Run in your infrastructure#

For additional security, you can configure Coiled to deploy compute resources on infrastructure that you control (e.g., within your own AWS account). In this configuration, the control plane is still managed by Coiled, but all compute resources, access to sensitive data, storage of software environment images, and system logs will happen entirely within your cloud account.

Refer to the data handling and backends sections in our documentation for more information.

AWS credentials#

Often Dask workers in a cluster will need AWS permissions to access private data or private AWS services. To address this need, Coiled will use the AWS credentials from your account to generate a session token and then forward that token to the Dask workers in your cluster.

Note that having local AWS credentials is not required to use Coiled. However, in this case only publicly accessible data and services will be available to your cluster.

Network security and architecture#

Coiled was designed with secure network communication and data security in mind based on many years of experience of working with Dask users in enterprise environments. This section describes the network communication paths, ports, and protocols that are used when creating and using Dask clusters that are managed by Coiled.

The network architecture is described below in terms of two different contexts:

  1. Communication related to users, the Coiled control plane, and your cloud provider account

  2. Communication related to the Dask client, scheduler, workers, and data sources

Note that these network communication paths are mostly relevant when you have configured Coiled to run in your own cloud provider account. If you are using Coiled-hosted Dask clusters, then the Dask scheduler and workers reside on Coiled-managed infrastructure, and all relevant network communication with the Dask cluster occurs on Coiled-managed infrastructure.

Communication with Coiled Control plane#

Network communication with the Coiled control plane occurs when users log in to Coiled Cloud, view their cluster or analytics dashboard, or request Dask clusters. When a user requests the creation of a Dask cluster, then the Coiled control plane communicates with your cloud provider’s API to provision the necessary cloud resources in your cloud provider account.

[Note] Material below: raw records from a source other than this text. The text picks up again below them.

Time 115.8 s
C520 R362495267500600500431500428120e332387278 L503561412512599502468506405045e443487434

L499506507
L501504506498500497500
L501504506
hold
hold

The Coiled control plane does not require direct connectivity to cloud resources within your cloud provider account. Rather, all communication from the Coiled control plane to your cloud provider account happens via the cloud provider’s API. Therefore, there is no requirement to open ports or to whitelist network traffic originating from the Coiled control plane at https://cloud.coiled.io.

../_images/networking-coiled.png

Source

Target

Protocol (Port)

Description

User (browser)

Coiled control plane (cloud.coiled.io)

HTTPS (443)

Users accessing cluster dashboard, analytics, etc.

User (Coiled client)

Coiled control plane (cloud.coiled.io)

HTTPS (443)

Users creating clusters, environments, etc.

Coiled control plane

Cloud provider APIs (AWS and GCP)

HTTPS (443)

Creation and management of cloud infrastructure

Dask scheduler

Coiled control plane

HTTPS (443)

Runtime analytics and performance metrics for Dask clusters

Communication with Dask clusters#

Network communication with Dask clusters occurs when users connect to Dask clusters via the Dask client, submit Dask computations, and view the Dask cluster status on the Dask dashboard. Users only communicate directly with the Dask scheduler, then the scheduler handles all network communication to the Dask workers and subsequent communication to data sources. Users are not required to have direct network access to Dask workers or data sources since they are only interacting with the Dask scheduler.

If you’ve configured Coiled to run on your own cloud provider account, then the control plane is still managed by Coiled, but all compute resources used by Dask clusters, Dask client-to-scheduler communication, access to sensitive data, storage of software environment images, and system logging occurs entirely within your cloud account. In other words, data from your data sources never flows through the Coiled control plane at any time because all network traffic related to the Dask client, scheduler, worker, and data access occurs outside of the Coiled network and only on your private cloud/network.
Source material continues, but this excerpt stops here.